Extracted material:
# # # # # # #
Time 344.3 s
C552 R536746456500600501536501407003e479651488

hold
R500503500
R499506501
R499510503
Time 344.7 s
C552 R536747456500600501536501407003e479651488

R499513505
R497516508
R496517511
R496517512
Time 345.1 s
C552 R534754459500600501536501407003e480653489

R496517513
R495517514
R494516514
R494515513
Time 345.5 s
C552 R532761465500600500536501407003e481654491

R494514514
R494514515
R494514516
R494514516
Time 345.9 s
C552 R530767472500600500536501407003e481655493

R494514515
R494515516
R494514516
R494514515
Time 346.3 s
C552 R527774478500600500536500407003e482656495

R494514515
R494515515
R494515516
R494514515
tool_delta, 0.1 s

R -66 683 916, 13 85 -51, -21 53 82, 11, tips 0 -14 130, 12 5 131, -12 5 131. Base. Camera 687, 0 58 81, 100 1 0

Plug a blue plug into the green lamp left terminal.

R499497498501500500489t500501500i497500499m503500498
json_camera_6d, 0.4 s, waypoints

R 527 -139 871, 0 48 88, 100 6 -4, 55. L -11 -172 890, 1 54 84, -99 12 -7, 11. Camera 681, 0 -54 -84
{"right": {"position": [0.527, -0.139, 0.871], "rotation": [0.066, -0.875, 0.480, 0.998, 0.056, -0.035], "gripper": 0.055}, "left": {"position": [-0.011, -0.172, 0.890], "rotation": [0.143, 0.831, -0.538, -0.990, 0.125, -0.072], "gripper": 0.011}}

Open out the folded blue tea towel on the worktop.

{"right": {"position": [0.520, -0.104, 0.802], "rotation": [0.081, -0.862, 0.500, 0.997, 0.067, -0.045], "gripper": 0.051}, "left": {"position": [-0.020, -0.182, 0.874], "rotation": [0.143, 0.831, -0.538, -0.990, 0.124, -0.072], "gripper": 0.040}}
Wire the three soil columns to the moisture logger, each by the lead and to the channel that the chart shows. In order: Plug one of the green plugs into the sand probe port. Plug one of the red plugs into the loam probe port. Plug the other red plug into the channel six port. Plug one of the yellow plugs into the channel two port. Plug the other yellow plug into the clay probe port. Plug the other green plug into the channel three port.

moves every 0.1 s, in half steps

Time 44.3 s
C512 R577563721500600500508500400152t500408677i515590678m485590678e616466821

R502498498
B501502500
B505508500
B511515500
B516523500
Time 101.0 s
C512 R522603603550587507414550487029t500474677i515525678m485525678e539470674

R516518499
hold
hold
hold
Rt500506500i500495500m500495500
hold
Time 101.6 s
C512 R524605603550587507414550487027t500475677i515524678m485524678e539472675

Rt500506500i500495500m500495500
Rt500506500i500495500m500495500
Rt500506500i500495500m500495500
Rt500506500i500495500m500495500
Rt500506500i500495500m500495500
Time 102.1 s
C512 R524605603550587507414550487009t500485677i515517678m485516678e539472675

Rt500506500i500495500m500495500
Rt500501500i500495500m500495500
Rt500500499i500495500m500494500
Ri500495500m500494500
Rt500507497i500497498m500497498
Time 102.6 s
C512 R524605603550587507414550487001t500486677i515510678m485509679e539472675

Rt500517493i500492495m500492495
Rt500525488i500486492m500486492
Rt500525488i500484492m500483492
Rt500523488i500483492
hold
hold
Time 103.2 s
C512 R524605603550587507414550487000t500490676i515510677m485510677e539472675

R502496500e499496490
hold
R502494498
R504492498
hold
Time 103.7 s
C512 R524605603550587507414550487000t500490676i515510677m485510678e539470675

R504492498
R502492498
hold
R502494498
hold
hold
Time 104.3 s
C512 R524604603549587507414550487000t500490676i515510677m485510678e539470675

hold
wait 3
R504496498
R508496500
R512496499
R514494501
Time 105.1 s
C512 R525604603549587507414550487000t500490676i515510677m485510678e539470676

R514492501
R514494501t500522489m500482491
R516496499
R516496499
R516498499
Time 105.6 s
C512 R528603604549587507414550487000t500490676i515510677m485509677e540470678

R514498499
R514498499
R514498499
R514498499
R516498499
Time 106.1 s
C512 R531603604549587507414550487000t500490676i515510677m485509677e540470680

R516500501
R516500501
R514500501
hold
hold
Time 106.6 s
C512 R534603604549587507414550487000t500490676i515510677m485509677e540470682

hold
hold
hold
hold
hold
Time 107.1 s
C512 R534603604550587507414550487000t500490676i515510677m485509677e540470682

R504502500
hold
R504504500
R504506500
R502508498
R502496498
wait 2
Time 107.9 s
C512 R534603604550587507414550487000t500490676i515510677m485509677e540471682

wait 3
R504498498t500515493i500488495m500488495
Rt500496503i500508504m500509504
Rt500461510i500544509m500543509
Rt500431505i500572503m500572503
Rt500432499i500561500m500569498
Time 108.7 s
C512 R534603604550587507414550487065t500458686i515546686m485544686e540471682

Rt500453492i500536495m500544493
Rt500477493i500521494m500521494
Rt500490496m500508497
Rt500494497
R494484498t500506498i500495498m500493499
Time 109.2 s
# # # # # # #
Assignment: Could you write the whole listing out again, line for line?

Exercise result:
Time 344.3 s
C552 R536746456500600501536501407003e479651488

hold
R500503500
R499506501
R499510503
Time 344.7 s
C552 R536747456500600501536501407003e479651488

R499513505
R497516508
R496517511
R496517512
Time 345.1 s
C552 R534754459500600501536501407003e480653489

R496517513
R495517514
R494516514
R494515513
Time 345.5 s
C552 R532761465500600500536501407003e481654491

R494514514
R494514515
R494514516
R494514516
Time 345.9 s
C552 R530767472500600500536501407003e481655493

R494514515
R494515516
R494514516
R494514515
Time 346.3 s
C552 R527774478500600500536500407003e482656495

R494514515
R494515515
R494515516
R494514515
tool_delta, 0.1 s

R -66 683 916, 13 85 -51, -21 53 82, 11, tips 0 -14 130, 12 5 131, -12 5 131. Base. Camera 687, 0 58 81, 100 1 0

Plug a blue plug into the green lamp left terminal.

R499497498501500500489t500501500i497500499m503500498
json_camera_6d, 0.4 s, waypoints

R 527 -139 871, 0 48 88, 100 6 -4, 55. L -11 -172 890, 1 54 84, -99 12 -7, 11. Camera 681, 0 -54 -84
{"right": {"position": [0.527, -0.139, 0.871], "rotation": [0.066, -0.875, 0.480, 0.998, 0.056, -0.035], "gripper": 0.055}, "left": {"position": [-0.011, -0.172, 0.890], "rotation": [0.143, 0.831, -0.538, -0.990, 0.125, -0.072], "gripper": 0.011}}

Open out the folded blue tea towel on the worktop.

{"right": {"position": [0.520, -0.104, 0.802], "rotation": [0.081, -0.862, 0.500, 0.997, 0.067, -0.045], "gripper": 0.051}, "left": {"position": [-0.020, -0.182, 0.874], "rotation": [0.143, 0.831, -0.538, -0.990, 0.124, -0.072], "gripper": 0.040}}
Wire the three soil columns to the moisture logger, each by the lead and to the channel that the chart shows. In order: Plug one of the green plugs into the sand probe port. Plug one of the red plugs into the loam probe port. Plug the other red plug into the channel six port. Plug one of the yellow plugs into the channel two port. Plug the other yellow plug into the clay probe port. Plug the other green plug into the channel three port.

moves every 0.1 s, in half steps

Time 44.3 s
C512 R577563721500600500508500400152t500408677i515590678m485590678e616466821

R502498498
B501502500
B505508500
B511515500
B516523500
Time 101.0 s
C512 R522603603550587507414550487029t500474677i515525678m485525678e539470674

R516518499
hold
hold
hold
Rt500506500i500495500m500495500
hold
Time 101.6 s
C512 R524605603550587507414550487027t500475677i515524678m485524678e539472675

Rt500506500i500495500m500495500
Rt500506500i500495500m500495500
Rt500506500i500495500m500495500
Rt500506500i500495500m500495500
Rt500506500i500495500m500495500
Time 102.1 s
C512 R524605603550587507414550487009t500485677i515517678m485516678e539472675

Rt500506500i500495500m500495500
Rt500501500i500495500m500495500
Rt500500499i500495500m500494500
Ri500495500m500494500
Rt500507497i500497498m500497498
Time 102.6 s
C512 R524605603550587507414550487001t500486677i515510678m485509679e539472675

Rt500517493i500492495m500492495
Rt500525488i500486492m500486492
Rt500525488i500484492m500483492
Rt500523488i500483492
hold
hold
Time 103.2 s
C512 R524605603550587507414550487000t500490676i515510677m485510677e539472675

R502496500e499496490
hold
R502494498
R504492498
hold
Time 103.7 s
C512 R524605603550587507414550487000t500490676i515510677m485510678e539470675

R504492498
R502492498
hold
R502494498
hold
hold
Time 104.3 s
C512 R524604603549587507414550487000t500490676i515510677m485510678e539470675

hold
wait 3
R504496498
R508496500
R512496499
R514494501
Time 105.1 s
C512 R525604603549587507414550487000t500490676i515510677m485510678e539470676

R514492501
R514494501t500522489m500482491
R516496499
R516496499
R516498499
Time 105.6 s
C512 R528603604549587507414550487000t500490676i515510677m485509677e540470678

R514498499
R514498499
R514498499
R514498499
R516498499
Time 106.1 s
C512 R531603604549587507414550487000t500490676i515510677m485509677e540470680

R516500501
R516500501
R514500501
hold
hold
Time 106.6 s
C512 R534603604549587507414550487000t500490676i515510677m485509677e540470682

hold
hold
hold
hold
hold
Time 107.1 s
C512 R534603604550587507414550487000t500490676i515510677m485509677e540470682

R504502500
hold
R504504500
R504506500
R502508498
R502496498
wait 2
Time 107.9 s
C512 R534603604550587507414550487000t500490676i515510677m485509677e540471682

wait 3
R504498498t500515493i500488495m500488495
Rt500496503i500508504m500509504
Rt500461510i500544509m500543509
Rt500431505i500572503m500572503
Rt500432499i500561500m500569498
Time 108.7 s
C512 R534603604550587507414550487065t500458686i515546686m485544686e540471682

Rt500453492i500536495m500544493
Rt500477493i500521494m500521494
Rt500490496m500508497
Rt500494497
R494484498t500506498i500495498m500493499
Time 109.2 s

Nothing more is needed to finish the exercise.